Bu Ros membeliak ke arah Pak Beni tak percaya. Berarti yang tadi minta handuk dan minta dibuatkan kopi siapa?
"Itu kopi buatku?" tanya Pak Beni, dia segera mengambil kopi itu dan menjengit.
"Ih, kok udah dingin?" tanya Pak Beni keheranan.
Bu Ros menelan ludah.
"Pak, sepertinya rumah kita juga diteror, seperti rumah Bu Pratiwi!" seru Bu Ros ketakutan. Pak Beni memandang Bu Ros keheranan.
"Diteror gimana, Ros?" tanya Pak Beni, Bu Ros pun menceritakan semuanya pada Pak Beni. Pak Beni mengangguk-angguk paham.
"Berarti kamu diteror, ya, Ros? Kayak gini?" tanya Pak Beni yang tiba-tiba menelengkan lehernya ke kanan dan dengan kedua tangannya mematahkan lehernya. Bunyinya kemeretak mengerikan dan kemudian dengan luwes Pak Beni mengambil kepalanya yang telah putus sepenuhnya dari lehernya dan membawa kepalanya itu dengan kedua tangannya dan meletakkan di depan dadanya. Kepala Pak Beni tersenyum lebar.
Bu Ros diam. Terpaku. Membeku. Sebelum akhirnya menyadari apa yang terjadi, dia menjerit dan pingsan di tempat.
****
Rangga melihat ekspresi Bai yang mendengarkan rekaman itu. Dia tersenyum.
"Saya sangat tertarik dengan kasus ini. Besok kita ke Kampung Mawar lagi, ya? Ustadz Dika masih mau, kan, ke sana?" tanya Bai.
Karena kondisi Dika dengan kaki yang selalu bermasalah, Dika akhirnya diminta untuk meruqyah di pesantren saja. Dan kali ini pun Dika menggeleng.
"Saya skip saja, Ust. Nanti ustadz mencari satu peruqyah lagi untuk menemani Ustadz Bai dan Ustadz Rangga ke Kampung Mawar," jawab Dika.
Bai mengangguk, dia memahami kondisi asistennya.
"Ustadz merekomendasikan siapa, Ust?" tanya Bai.
Dika berpikir sejenak.
"Sepertinya Ustadz Hilmy bisa, Ust," jawab Dika. Bai terdiam, dia berusaha mengingat-ingat yang mana Ustadz Hilmy. Dika tertawa melihat ekspresi Bai yang kebingungan itu.

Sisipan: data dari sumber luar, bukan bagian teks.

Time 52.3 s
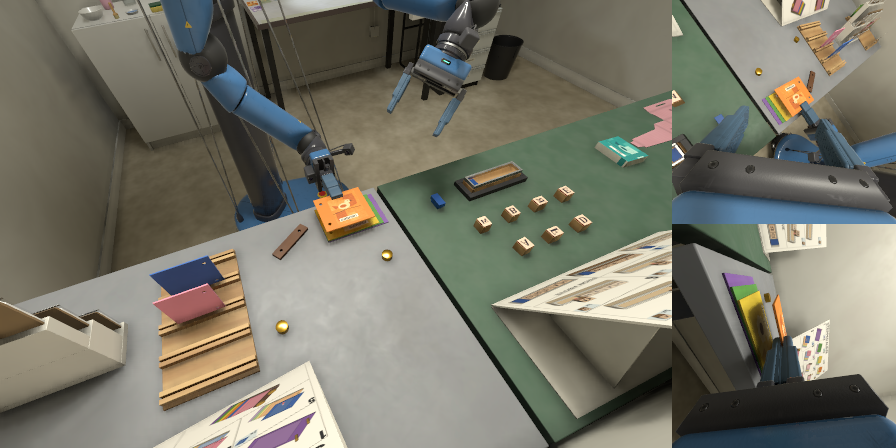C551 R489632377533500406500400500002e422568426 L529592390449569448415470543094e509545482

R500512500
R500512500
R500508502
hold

"Sepupu saya, Ust. Yang dari Karang Wuni," kata Dika.
Wajah Bai menunjukkan ekspresi 'oh' yang begitu jelas, dia mengangguk paham. Mereka kemudian tertawa.
"Ah, ya, Ustadz Hilmy cocok untuk kasus ini. Tolong dipanggilkan ke sini sekalian, ya?" kata Bai. Dika mengangguk dan meminta seseorang untuk memanggilkan Hilmy.
Baru kali itu Rangga bertemu dengan Hilmy. Ternyata Hilmy masih muda dan berkulit sangat putih dan matanya sangat sipit. Rambutnya pendek dan terpotong rapi, dia tidak memakai peci, dan bahkan memakai celana jeans dan kaus warna hitam. Di telinga kanan Hilmy terdapat rentengan anting kecil dan di cuping hidungnya yang sebelah kiri juga terdapat anting kecil. Ah, ustadz yang sangat anti mainstream.
Hilmy menyalami Bai dan juga Rangga, dia memerkenalkan diri pada Rangga.
"Saya Hilmy Widiantoro, Ust. Sepupu dari Ustadz Dika. Salam kenal, Ust. Mohon maaf saya baru pulang dari Saudi, jadi belum sempat berkenalan dengan ustadz," kata Hilmy dengan ramah.
Rangga mengangguk dan memerkenalkan dirinya juga. Mereka berjabatan erat.
Dika menceritakan semua kepada Hilmy. Hilmy mendengarkan dengan antusias, kemudian dia juga diminta mendengarkan rekaman suara Mbok Ginem yang hanya berisi geraman-geraman aneh. Setelah semua selesai, Hilmy terlihat berpikir sejenak, dia nampak agak bingung.
"Masya Allah, luar biasa sekali kasus ini! Astaghfirullah, tipu daya jin yang ini luar biasa sekali!" desis Hilmy. Dia memandang Dika.
"Tadi ustadz bercerita kalau mendengar suara di luar rumah Bu Pratiwi, kan, Ust? Suara apa itu, Ust?" tanya Hilmy.
Rangga terlonjak, oh, iya! Dia melupakan cerita Dika tentang suara itu. Rangga menunggu jawaban Dika, dia melihat ke arah Dika dengan intense.
Tapi aneh! Rangga melihat Dika mengatakan sesuatu, tapi dia tidak bisa mendengar perkataan Dika, perlahan pandangan di depannya kabur, matanya terasa berat. Rangga berusaha melawan kantuk itu, tapi dia tak berdaya. Dia akhirnya memilih untuk tidur saja.